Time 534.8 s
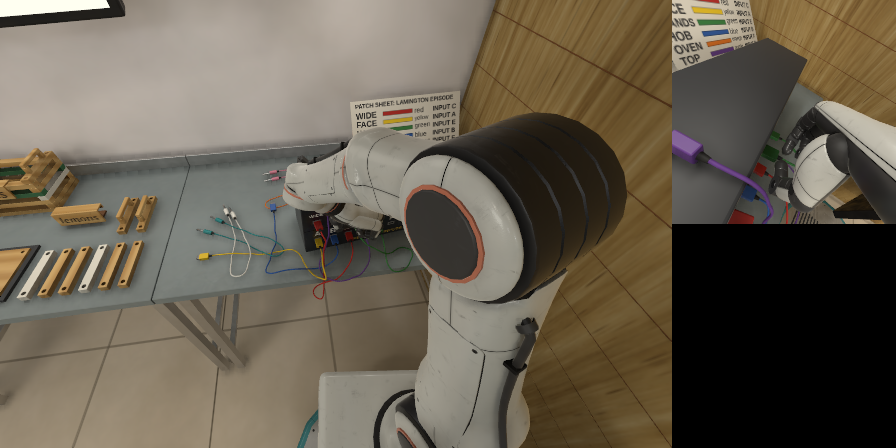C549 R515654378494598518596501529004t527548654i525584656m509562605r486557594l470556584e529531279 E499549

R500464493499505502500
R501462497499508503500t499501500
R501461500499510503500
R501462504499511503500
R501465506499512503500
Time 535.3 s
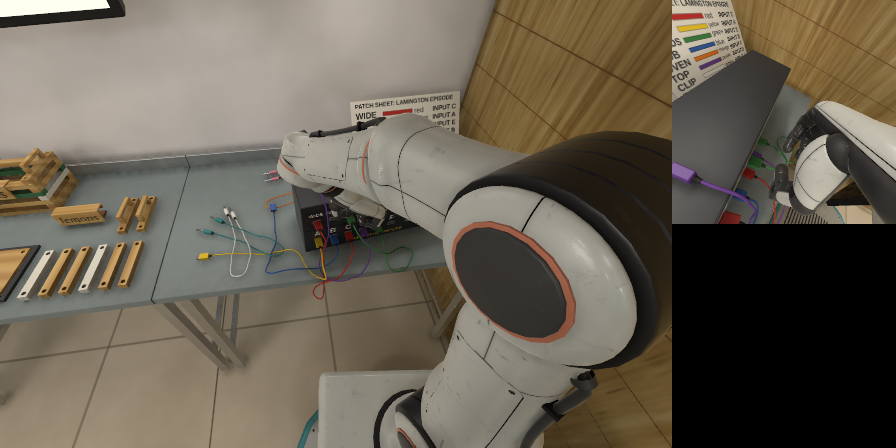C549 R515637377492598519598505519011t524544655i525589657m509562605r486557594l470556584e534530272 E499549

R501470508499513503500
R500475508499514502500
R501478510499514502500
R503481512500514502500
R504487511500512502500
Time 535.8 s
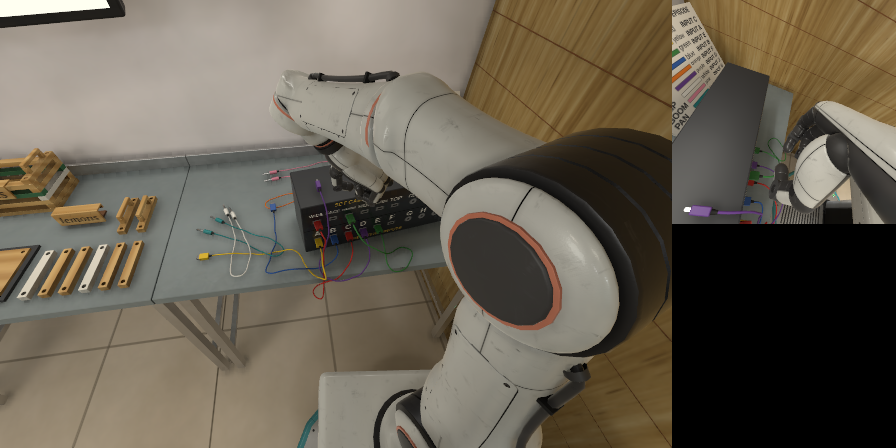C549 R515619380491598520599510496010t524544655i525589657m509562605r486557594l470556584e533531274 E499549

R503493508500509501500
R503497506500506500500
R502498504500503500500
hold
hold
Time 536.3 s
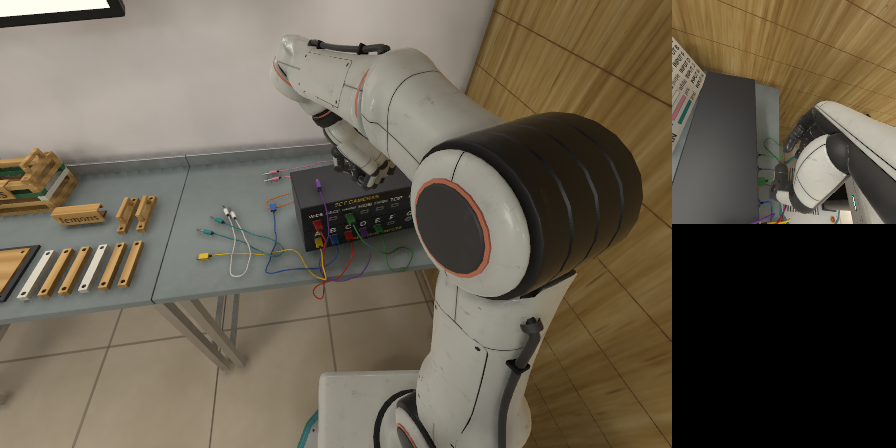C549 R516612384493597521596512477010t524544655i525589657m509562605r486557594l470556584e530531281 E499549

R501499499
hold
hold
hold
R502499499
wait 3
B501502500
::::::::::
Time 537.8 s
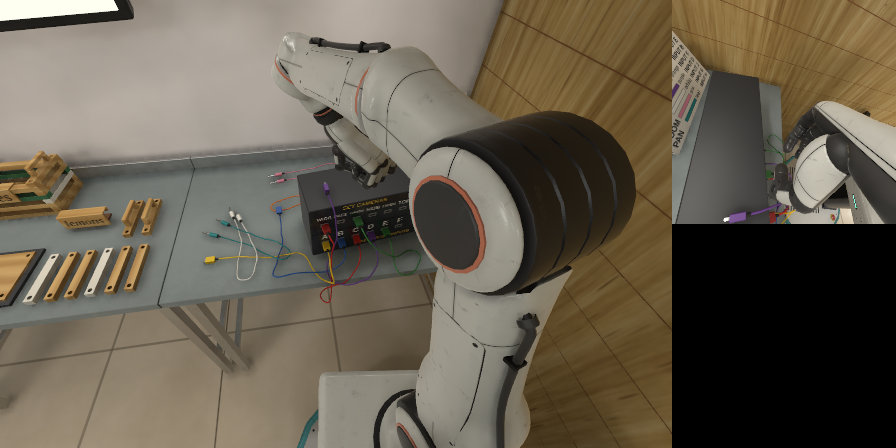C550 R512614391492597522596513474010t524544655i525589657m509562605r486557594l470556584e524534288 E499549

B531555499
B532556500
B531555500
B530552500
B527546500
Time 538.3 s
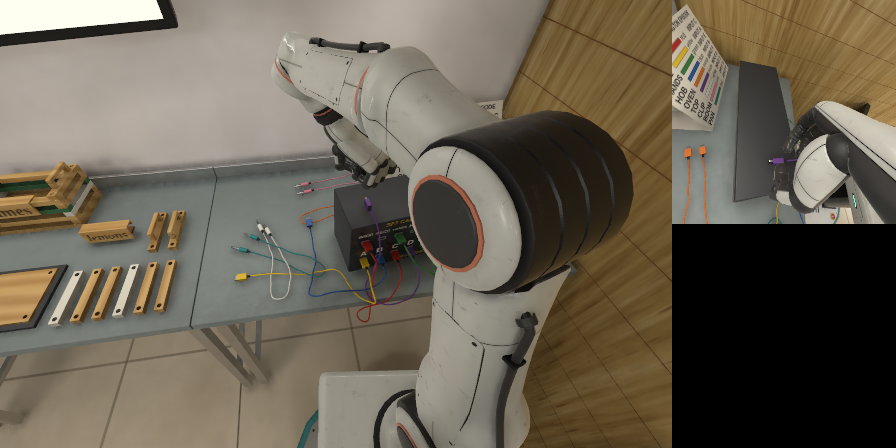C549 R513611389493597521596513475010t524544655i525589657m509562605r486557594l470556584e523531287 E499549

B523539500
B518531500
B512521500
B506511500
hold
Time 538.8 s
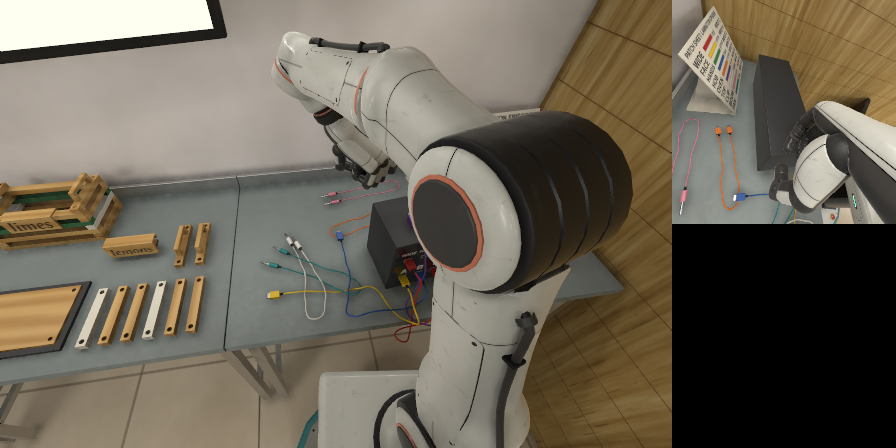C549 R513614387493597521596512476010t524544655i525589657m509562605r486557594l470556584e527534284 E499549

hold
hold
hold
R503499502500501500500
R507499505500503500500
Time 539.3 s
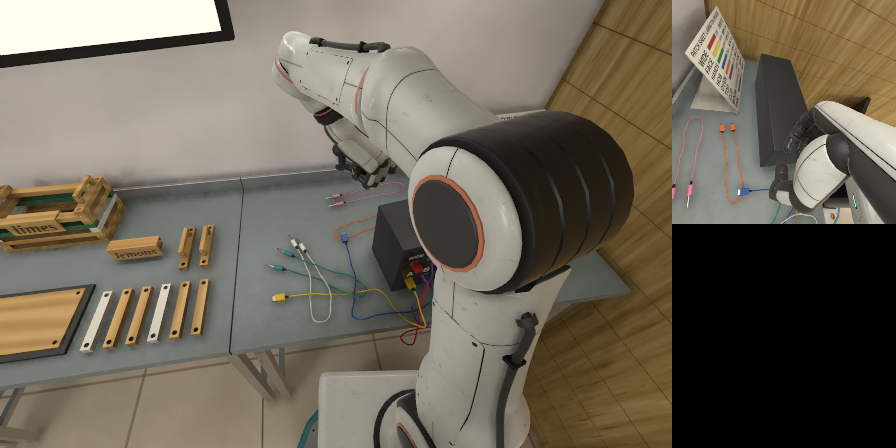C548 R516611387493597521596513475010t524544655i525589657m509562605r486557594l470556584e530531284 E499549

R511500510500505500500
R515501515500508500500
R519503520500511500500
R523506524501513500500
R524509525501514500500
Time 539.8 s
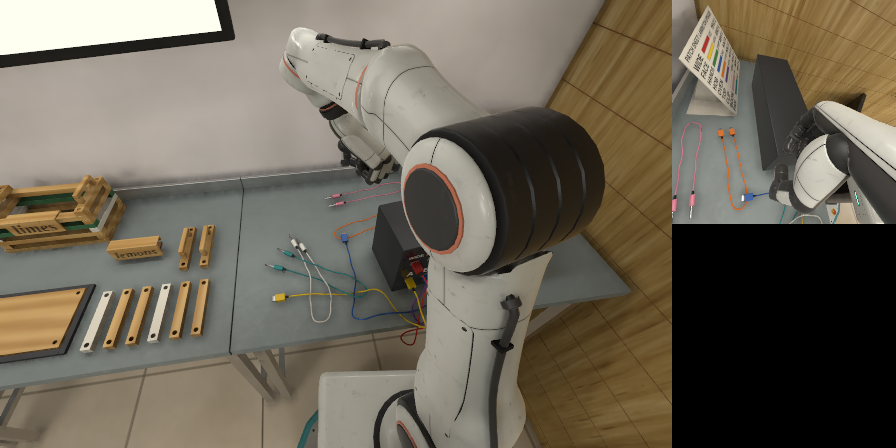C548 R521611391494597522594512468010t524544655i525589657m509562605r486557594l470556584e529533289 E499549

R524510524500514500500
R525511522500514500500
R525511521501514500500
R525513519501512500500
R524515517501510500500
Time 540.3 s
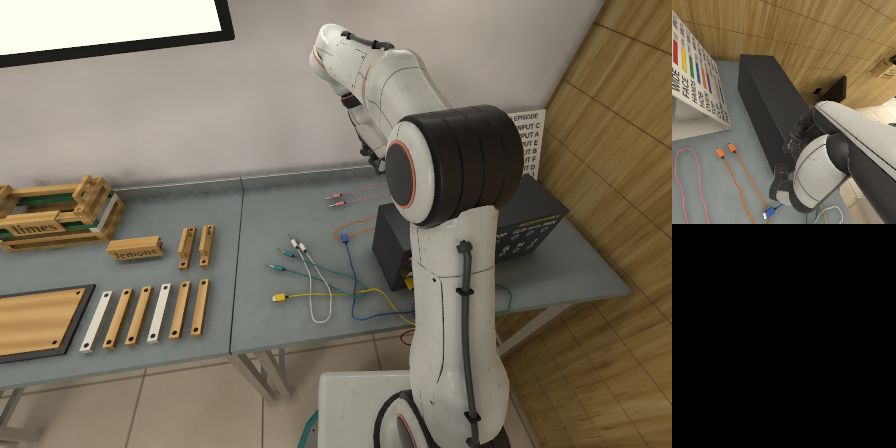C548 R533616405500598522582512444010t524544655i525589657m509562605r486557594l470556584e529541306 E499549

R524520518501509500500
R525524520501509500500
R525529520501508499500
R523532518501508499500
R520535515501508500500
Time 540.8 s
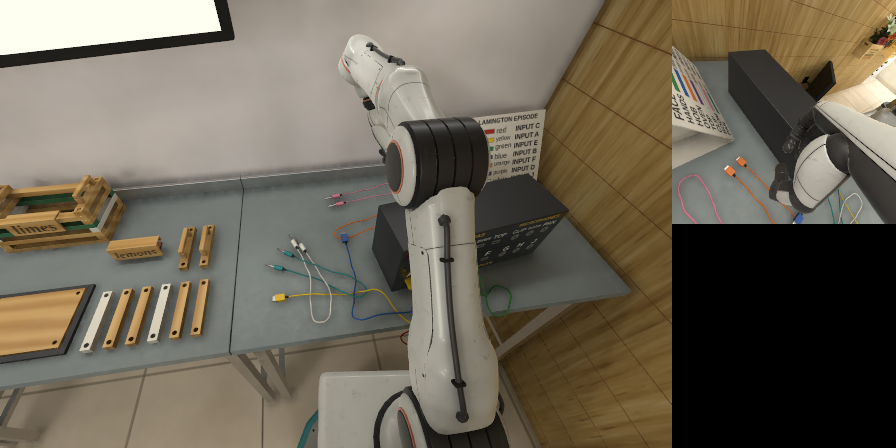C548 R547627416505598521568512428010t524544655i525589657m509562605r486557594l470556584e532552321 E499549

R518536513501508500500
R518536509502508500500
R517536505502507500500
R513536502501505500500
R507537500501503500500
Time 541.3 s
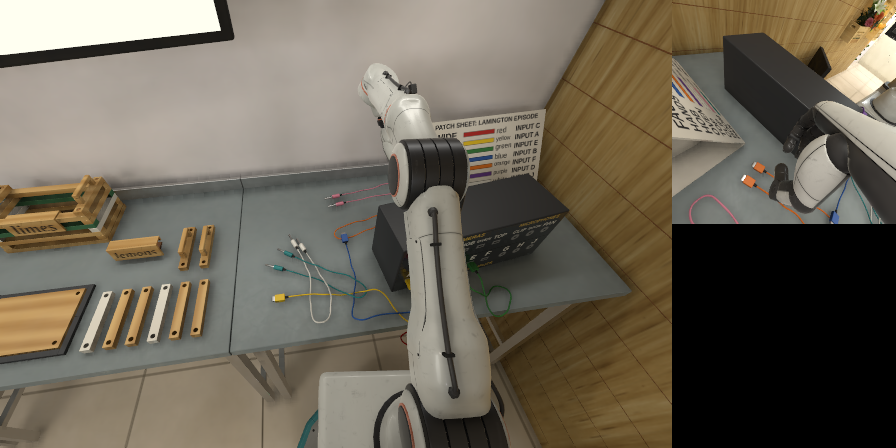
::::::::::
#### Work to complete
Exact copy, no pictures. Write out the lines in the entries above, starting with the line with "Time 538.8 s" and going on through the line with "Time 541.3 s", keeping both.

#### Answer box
Time 538.8 s
C549 R513614387493597521596512476010t524544655i525589657m509562605r486557594l470556584e527534284 E499549

hold
hold
hold
R503499502500501500500
R507499505500503500500
Time 539.3 s
C548 R516611387493597521596513475010t524544655i525589657m509562605r486557594l470556584e530531284 E499549

R511500510500505500500
R515501515500508500500
R519503520500511500500
R523506524501513500500
R524509525501514500500
Time 539.8 s
C548 R521611391494597522594512468010t524544655i525589657m509562605r486557594l470556584e529533289 E499549

R524510524500514500500
R525511522500514500500
R525511521501514500500
R525513519501512500500
R524515517501510500500
Time 540.3 s
C548 R533616405500598522582512444010t524544655i525589657m509562605r486557594l470556584e529541306 E499549

R524520518501509500500
R525524520501509500500
R525529520501508499500
R523532518501508499500
R520535515501508500500
Time 540.8 s
C548 R547627416505598521568512428010t524544655i525589657m509562605r486557594l470556584e532552321 E499549

R518536513501508500500
R518536509502508500500
R517536505502507500500
R513536502501505500500
R507537500501503500500
Time 541.3 s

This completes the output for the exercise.